GSI stands for Grid Security Interface. GSI FTP uses Grid Proxies for authentication and authorization and is compatible with popular Grid middleware tools such as globus-url-copy (from the Globus toolkit available at http://www.globus.org or from sam_gridftp in Kits). The dCache GSI FTP currently runs on port 2811 on the following door nodes (different nodes for different user groups):

General users fndca1

CDF cdfdca1, cdfdca2, cdfdca3

CMS cmsdca1, cmsdca2 and cmsdca3

It is more convenient to run this through an interface like srmcp (see section 5.2.3 Storage Resource Management (SRM)) which allows you to perform multiple transfers in a single command. In addition, it optimizes the parameters of the transfer, and allows FTP to scale with user load (overcoming a passive gridftp protocol issue).

5.2.1 Obtain Grid Proxies

Globus tools require that a user be authenticated with a short-term authentication Grid proxy. This proxy is created from (long-term) X.509 credentials issued by DOE science grid at doegrids.org (or other Certificate Authority listed on http://computing.fnal.gov/security/pki) or from Kerberos credentials at Fermilab. DOE science grid is the recommended source for an X.509 certificate. We recommend that you use the command grid-proxy-init to generate your proxy from your certificate. A proxy expires after a preset duration, and then a new one must be regenerated from the user’s (long-term) X.509 certificate.

X.509 Grid proxies can be issued automatically for Fermilab users authenticated to Kerberos. See http://computing.fnal.gov/security/pki/ for instructions. This involves downloading a KX.509 certificate. KX.509 can be used in place of permanent, long-term certificates. It works by creating X.509 credentials (certificate and private key) using your existing Kerberos ticket. These credentials are then used to generate the Globus proxy certificate. KX.509 is described at http://www.ncsa.uiuc.edu/~aloftus/NMI/kx509.html.

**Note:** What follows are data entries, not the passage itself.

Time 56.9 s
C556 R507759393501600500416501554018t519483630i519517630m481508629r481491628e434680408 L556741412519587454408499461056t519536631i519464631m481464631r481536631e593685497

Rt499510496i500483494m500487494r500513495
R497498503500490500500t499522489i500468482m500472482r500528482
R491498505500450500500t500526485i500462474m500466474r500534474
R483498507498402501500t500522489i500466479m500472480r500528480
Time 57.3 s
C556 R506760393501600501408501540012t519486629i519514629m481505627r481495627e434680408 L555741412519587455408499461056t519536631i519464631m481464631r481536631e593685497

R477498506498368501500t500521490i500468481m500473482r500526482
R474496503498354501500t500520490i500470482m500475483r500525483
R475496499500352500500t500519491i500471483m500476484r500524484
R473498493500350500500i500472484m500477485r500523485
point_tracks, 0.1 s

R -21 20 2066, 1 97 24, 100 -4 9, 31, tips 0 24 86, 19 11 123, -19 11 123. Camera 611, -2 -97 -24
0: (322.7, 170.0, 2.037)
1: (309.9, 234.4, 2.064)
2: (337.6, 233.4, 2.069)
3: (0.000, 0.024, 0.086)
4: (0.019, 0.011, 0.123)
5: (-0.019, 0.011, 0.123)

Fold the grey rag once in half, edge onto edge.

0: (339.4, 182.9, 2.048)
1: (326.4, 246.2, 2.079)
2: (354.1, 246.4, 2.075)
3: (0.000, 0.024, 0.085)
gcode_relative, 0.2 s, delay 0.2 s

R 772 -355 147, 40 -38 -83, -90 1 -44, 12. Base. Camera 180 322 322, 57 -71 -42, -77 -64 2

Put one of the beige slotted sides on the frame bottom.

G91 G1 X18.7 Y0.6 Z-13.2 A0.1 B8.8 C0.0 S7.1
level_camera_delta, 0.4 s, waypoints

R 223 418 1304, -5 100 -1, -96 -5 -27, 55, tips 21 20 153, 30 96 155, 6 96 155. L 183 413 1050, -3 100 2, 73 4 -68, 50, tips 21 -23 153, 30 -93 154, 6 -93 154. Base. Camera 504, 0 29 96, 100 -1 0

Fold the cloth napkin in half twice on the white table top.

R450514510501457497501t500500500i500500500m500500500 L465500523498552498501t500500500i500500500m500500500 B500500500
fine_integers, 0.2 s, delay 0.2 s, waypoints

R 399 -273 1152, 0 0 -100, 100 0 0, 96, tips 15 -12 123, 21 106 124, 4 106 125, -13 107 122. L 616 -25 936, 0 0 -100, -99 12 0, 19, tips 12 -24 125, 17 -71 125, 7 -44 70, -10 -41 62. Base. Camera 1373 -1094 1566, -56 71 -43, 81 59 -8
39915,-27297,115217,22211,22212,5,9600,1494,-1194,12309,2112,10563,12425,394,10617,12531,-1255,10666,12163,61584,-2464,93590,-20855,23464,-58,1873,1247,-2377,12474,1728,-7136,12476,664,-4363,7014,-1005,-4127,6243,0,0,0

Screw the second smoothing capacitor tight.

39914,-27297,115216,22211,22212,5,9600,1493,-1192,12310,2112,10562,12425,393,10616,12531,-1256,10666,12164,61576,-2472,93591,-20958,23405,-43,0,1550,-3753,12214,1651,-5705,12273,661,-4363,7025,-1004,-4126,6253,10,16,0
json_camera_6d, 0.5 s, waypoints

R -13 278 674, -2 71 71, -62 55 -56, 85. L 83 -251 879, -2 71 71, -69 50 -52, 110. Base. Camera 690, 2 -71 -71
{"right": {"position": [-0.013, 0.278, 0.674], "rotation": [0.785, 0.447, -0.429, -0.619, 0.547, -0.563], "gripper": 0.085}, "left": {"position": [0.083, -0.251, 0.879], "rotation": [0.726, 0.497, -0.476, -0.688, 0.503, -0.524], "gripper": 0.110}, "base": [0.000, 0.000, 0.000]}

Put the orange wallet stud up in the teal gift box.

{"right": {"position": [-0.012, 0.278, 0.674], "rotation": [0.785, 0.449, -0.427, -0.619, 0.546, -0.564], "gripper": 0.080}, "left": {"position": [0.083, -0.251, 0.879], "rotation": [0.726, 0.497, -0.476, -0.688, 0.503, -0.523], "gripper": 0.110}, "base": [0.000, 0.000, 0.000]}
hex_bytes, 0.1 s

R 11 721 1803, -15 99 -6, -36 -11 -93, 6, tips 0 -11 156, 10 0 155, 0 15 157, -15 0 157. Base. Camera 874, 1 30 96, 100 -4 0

5.2.2 GSI FTP with globus-url-copy

Install the Globus toolkit (available from a variety of locations, http://www.globus.org is one). Then run the globus-url-copy command in order to use the GSI FTP protocol to transfer files. Use the gsiftp:// URL prefix for the PNFS (Enstore) path, and file:// for the other URL.

E.g., to copy from Enstore the syntax is:

% globus-url-copy\ gsiftp://[[<src_node>:]port]/<source_url_path>\ file://[[<dest_node>]:port]/<dest_url_path>

and to copy to Enstore, it’s:

% globus-url-copy file://[[<src_node>:]port]/<source_url_path>\ gsiftp://[[<dest_node>]:port]/<dest_url_path>

In the case of a CDF user copying from Enstore to a local disk, this would look like:

% globus-url-copy gsiftp://cdfdca1.fnal.gov:2811/<pnfs_path>\ file://<local_url_path>

You can also copy from one Enstore system to another, e.g., from CDFDCA to FNDCA.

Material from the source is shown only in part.